Well tuned teamwork wins IIFT Acumen 2006 Debate championship
Strong research, good team coordination and presentation skills won Arka Bhattacharya and Swarnim Bharadwaj of the Indian Institute of Foreign Trade (IIFT), Delhi the Business Today Acumen 2006 National Debate Championship at the event National Finals in Mumbai on Saturday.
The event itself was judged and set rolling by three accomplished elocuters in Aditya Birla Group’s HR Director Dr Santrupt Mishra, Mr Sunil Alagh of Britannia fame, the young Rajya Sabha MP Jai Panda and Business Today Editor Sanjoy Narayan.
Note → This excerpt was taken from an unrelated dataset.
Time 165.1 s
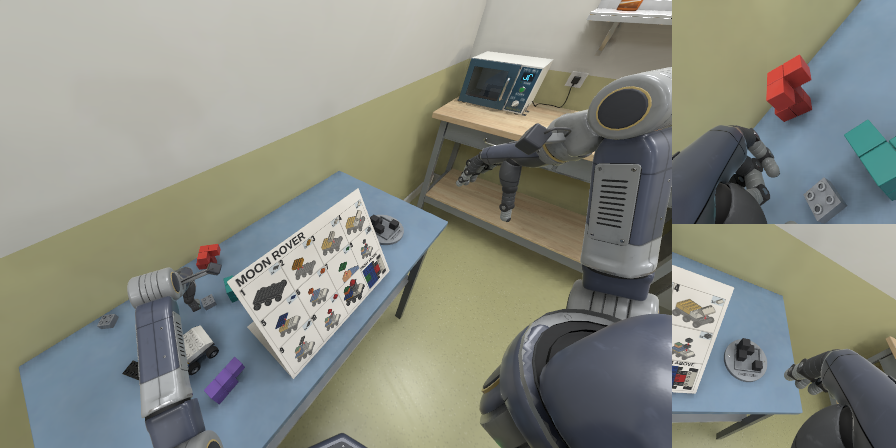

Warning the finalist teams from IIFT-Delhi and Komal Puri and Siddhesh Ranade of Sydenham Institute of Management Studies, Research and Entrepreneurship Education, Mumbai that Dr Mishra’s double PhDs would make him a very keen-eyed judge, host Harsha Bhogle threw the session open for a debate on ‘Indian managers are global but Indian companies are not’.
The MBA student team from IIFT speaking in favour of the motion used Pepsi CEO Indira Nooyi’s example to establish that Indian managers had broken into the global league. However, they said that absence of significant global operations, outdated accounting systems and the family-managed nature of Indian businesses made Indian companies not fit to be called global yet.
The Sydenham team on the other hand stressed on the quality, innovation and scales of Indian IT companies Tata Consultancy Services and Infosys to speak against the motion and establish that Indian companies had in fact gone global.
Things got more interesting in the question answer session that followed, when IIFT pointed out that TCS and Infosys could not have surged ahead if it were not the extended tax holiday from the government. Sydenham lost the edge somewhere around this time with a wrongly timed and weak argument, shifting the balance and eventually the championship title in IIFT’s favour.
Closing the debate, Mr Sunil Alagh raised the question of whether Indian managers could really be called global since the middle management in Indian companies had not quite evolved to that level.
“The lady from Sydenham (Komal Puri) gave the most compelling argument in the debate when she spoke about TCS and Infosys and I relate to the data she provided,” event judge Dr Santrupt Mishra told PaGaLGuY.com after the event. “However, as a team and in terms of presentation the IIFT team was better,” he added.
Business Today Editor Sanjoy Narayan said that IIFT had from the beginning maintained an edge in terms of defining the topic, presentation and strength of arguments. “But at the end of the day, it is the quality of interpretation of the topic that is more important in a debate,” he added.